Here is a solution that I came up with. See the illustration below:

The player now has a circle area of hearing. When the circle (represented with black line) intersects with the river (represented with blue line), it gives back the locations of point A and point B. Then it calculates the angle between APB (represented with letter ‘theta’). Then set the spread angle to that number. This means that I need to be able to access and modify the spread value of a sound within FMOD to do it dynamically.

This would hypothetically solve the problem I raised previously. See the illustration:

However, here comes another problem with this solution I gave. See the illustration below:

This is a more complicated situation, but very well possible in realistic environments. This little stream has a lot of twists and turns. Where should the sound emitter be when the player is literally surrounded by river streams? Theoratically, the player should be hearing sounds from all direction. However, under this situation it is not useful at all.

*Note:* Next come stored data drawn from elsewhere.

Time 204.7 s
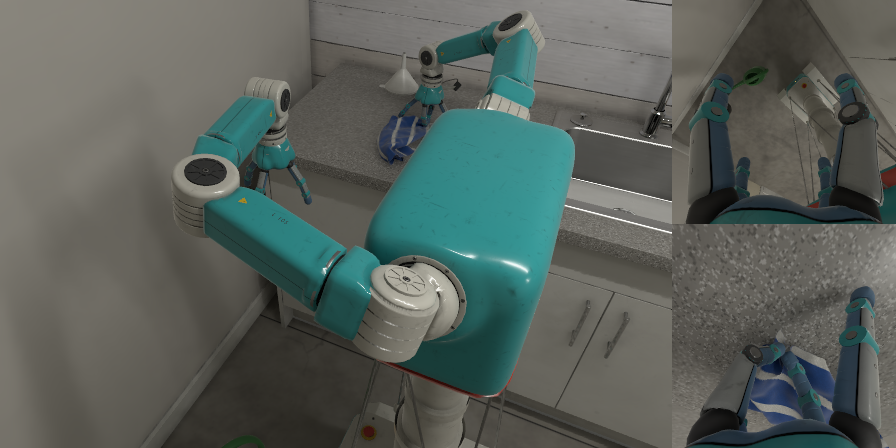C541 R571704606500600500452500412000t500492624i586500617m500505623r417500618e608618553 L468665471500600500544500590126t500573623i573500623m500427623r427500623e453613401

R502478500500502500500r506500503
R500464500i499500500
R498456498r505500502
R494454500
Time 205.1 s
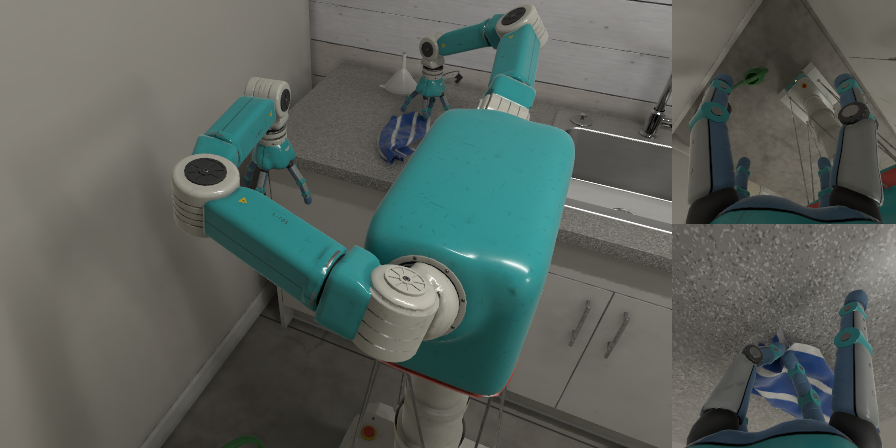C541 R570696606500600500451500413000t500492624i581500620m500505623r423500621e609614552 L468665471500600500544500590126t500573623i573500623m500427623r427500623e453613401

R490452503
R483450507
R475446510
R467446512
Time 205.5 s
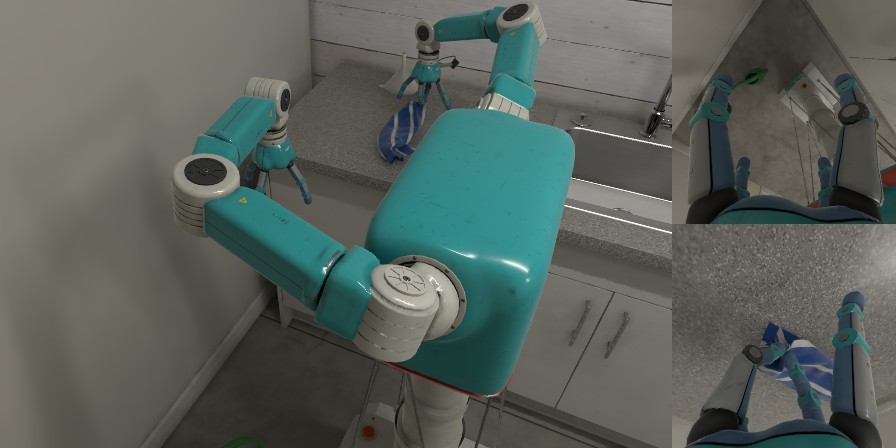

After doing some more research, I came across this video online in which two audio engineers from a huge studio (it was a studio from EA iirc, but I’m not sure) demonstrate a solution they had. See the illustration below:

They used raycast to implement this. Since I’m not very familiar with programming I’ll try my best to explain it.

The idea is that the river cuts the rays off at their intersections, creating multiple sections of river that should be audible for the player. Then spawn a sound emitter and attach it onto every intersection.

So here are my questions:

  1. How is my solution? Is there a better solution?

  2. How do I access the angle of spread in FMOD through codes in Unity in realtime?

  3. Looking at the solution the pros gave, how do I accomplish this through code? I imagine I would have to access the FMOD api, how do I do that?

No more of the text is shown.